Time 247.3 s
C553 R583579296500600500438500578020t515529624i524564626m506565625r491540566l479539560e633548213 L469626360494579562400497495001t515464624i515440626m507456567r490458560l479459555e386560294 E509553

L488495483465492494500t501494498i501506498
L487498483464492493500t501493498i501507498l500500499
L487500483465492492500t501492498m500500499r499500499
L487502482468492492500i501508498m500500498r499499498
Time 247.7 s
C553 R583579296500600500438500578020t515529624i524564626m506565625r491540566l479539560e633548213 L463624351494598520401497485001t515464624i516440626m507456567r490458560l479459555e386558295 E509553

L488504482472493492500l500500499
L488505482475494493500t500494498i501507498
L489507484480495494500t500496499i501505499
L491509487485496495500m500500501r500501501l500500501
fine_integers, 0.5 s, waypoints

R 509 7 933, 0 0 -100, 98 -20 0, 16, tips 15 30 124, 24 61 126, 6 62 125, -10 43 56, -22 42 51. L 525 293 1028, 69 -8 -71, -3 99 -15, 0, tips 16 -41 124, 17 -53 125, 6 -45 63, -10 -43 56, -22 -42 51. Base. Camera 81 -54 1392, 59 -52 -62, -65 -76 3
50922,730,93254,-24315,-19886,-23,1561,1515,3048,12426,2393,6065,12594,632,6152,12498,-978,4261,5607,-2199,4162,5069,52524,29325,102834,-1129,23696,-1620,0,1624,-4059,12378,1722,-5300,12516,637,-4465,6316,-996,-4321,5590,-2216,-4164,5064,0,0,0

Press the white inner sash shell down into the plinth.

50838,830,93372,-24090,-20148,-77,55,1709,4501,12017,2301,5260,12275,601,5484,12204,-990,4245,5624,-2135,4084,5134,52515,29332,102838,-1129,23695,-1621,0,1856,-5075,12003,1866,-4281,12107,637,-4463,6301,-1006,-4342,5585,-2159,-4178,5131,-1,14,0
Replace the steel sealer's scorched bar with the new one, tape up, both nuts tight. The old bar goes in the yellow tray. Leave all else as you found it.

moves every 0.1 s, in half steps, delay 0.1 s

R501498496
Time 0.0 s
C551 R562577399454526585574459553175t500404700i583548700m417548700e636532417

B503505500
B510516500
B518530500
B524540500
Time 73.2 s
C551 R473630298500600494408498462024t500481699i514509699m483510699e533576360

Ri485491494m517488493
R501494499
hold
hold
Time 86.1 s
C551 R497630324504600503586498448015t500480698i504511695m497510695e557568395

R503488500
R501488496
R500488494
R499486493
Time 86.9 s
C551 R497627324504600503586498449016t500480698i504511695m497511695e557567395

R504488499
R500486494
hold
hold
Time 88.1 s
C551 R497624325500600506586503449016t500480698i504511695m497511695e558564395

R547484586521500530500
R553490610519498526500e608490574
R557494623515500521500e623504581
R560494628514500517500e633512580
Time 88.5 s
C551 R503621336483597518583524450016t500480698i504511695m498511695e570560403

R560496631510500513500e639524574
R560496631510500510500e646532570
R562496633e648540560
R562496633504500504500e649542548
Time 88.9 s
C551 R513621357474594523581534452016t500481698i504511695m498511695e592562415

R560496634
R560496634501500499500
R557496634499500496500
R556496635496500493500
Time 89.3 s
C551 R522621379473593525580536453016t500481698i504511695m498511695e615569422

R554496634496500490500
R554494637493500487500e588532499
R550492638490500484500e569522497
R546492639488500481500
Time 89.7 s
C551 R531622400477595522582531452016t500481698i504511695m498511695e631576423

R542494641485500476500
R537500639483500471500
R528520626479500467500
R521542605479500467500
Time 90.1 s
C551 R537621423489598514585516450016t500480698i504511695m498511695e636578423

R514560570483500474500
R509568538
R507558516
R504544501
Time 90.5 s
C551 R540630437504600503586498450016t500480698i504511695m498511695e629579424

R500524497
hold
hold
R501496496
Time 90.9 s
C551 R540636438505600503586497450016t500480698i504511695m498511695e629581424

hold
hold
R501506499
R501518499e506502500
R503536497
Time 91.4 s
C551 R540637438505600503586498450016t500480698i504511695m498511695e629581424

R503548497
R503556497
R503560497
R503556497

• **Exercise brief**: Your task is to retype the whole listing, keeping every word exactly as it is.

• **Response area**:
Time 247.3 s
C553 R583579296500600500438500578020t515529624i524564626m506565625r491540566l479539560e633548213 L469626360494579562400497495001t515464624i515440626m507456567r490458560l479459555e386560294 E509553

L488495483465492494500t501494498i501506498
L487498483464492493500t501493498i501507498l500500499
L487500483465492492500t501492498m500500499r499500499
L487502482468492492500i501508498m500500498r499499498
Time 247.7 s
C553 R583579296500600500438500578020t515529624i524564626m506565625r491540566l479539560e633548213 L463624351494598520401497485001t515464624i516440626m507456567r490458560l479459555e386558295 E509553

L488504482472493492500l500500499
L488505482475494493500t500494498i501507498
L489507484480495494500t500496499i501505499
L491509487485496495500m500500501r500501501l500500501
fine_integers, 0.5 s, waypoints

R 509 7 933, 0 0 -100, 98 -20 0, 16, tips 15 30 124, 24 61 126, 6 62 125, -10 43 56, -22 42 51. L 525 293 1028, 69 -8 -71, -3 99 -15, 0, tips 16 -41 124, 17 -53 125, 6 -45 63, -10 -43 56, -22 -42 51. Base. Camera 81 -54 1392, 59 -52 -62, -65 -76 3
50922,730,93254,-24315,-19886,-23,1561,1515,3048,12426,2393,6065,12594,632,6152,12498,-978,4261,5607,-2199,4162,5069,52524,29325,102834,-1129,23696,-1620,0,1624,-4059,12378,1722,-5300,12516,637,-4465,6316,-996,-4321,5590,-2216,-4164,5064,0,0,0

Press the white inner sash shell down into the plinth.

50838,830,93372,-24090,-20148,-77,55,1709,4501,12017,2301,5260,12275,601,5484,12204,-990,4245,5624,-2135,4084,5134,52515,29332,102838,-1129,23695,-1621,0,1856,-5075,12003,1866,-4281,12107,637,-4463,6301,-1006,-4342,5585,-2159,-4178,5131,-1,14,0
Replace the steel sealer's scorched bar with the new one, tape up, both nuts tight. The old bar goes in the yellow tray. Leave all else as you found it.

moves every 0.1 s, in half steps, delay 0.1 s

R501498496
Time 0.0 s
C551 R562577399454526585574459553175t500404700i583548700m417548700e636532417

B503505500
B510516500
B518530500
B524540500
Time 73.2 s
C551 R473630298500600494408498462024t500481699i514509699m483510699e533576360

Ri485491494m517488493
R501494499
hold
hold
Time 86.1 s
C551 R497630324504600503586498448015t500480698i504511695m497510695e557568395

R503488500
R501488496
R500488494
R499486493
Time 86.9 s
C551 R497627324504600503586498449016t500480698i504511695m497511695e557567395

R504488499
R500486494
hold
hold
Time 88.1 s
C551 R497624325500600506586503449016t500480698i504511695m497511695e558564395

R547484586521500530500
R553490610519498526500e608490574
R557494623515500521500e623504581
R560494628514500517500e633512580
Time 88.5 s
C551 R503621336483597518583524450016t500480698i504511695m498511695e570560403

R560496631510500513500e639524574
R560496631510500510500e646532570
R562496633e648540560
R562496633504500504500e649542548
Time 88.9 s
C551 R513621357474594523581534452016t500481698i504511695m498511695e592562415

R560496634
R560496634501500499500
R557496634499500496500
R556496635496500493500
Time 89.3 s
C551 R522621379473593525580536453016t500481698i504511695m498511695e615569422

R554496634496500490500
R554494637493500487500e588532499
R550492638490500484500e569522497
R546492639488500481500
Time 89.7 s
C551 R531622400477595522582531452016t500481698i504511695m498511695e631576423

R542494641485500476500
R537500639483500471500
R528520626479500467500
R521542605479500467500
Time 90.1 s
C551 R537621423489598514585516450016t500480698i504511695m498511695e636578423

R514560570483500474500
R509568538
R507558516
R504544501
Time 90.5 s
C551 R540630437504600503586498450016t500480698i504511695m498511695e629579424

R500524497
hold
hold
R501496496
Time 90.9 s
C551 R540636438505600503586497450016t500480698i504511695m498511695e629581424

hold
hold
R501506499
R501518499e506502500
R503536497
Time 91.4 s
C551 R540637438505600503586498450016t500480698i504511695m498511695e629581424

R503548497
R503556497
R503560497
R503556497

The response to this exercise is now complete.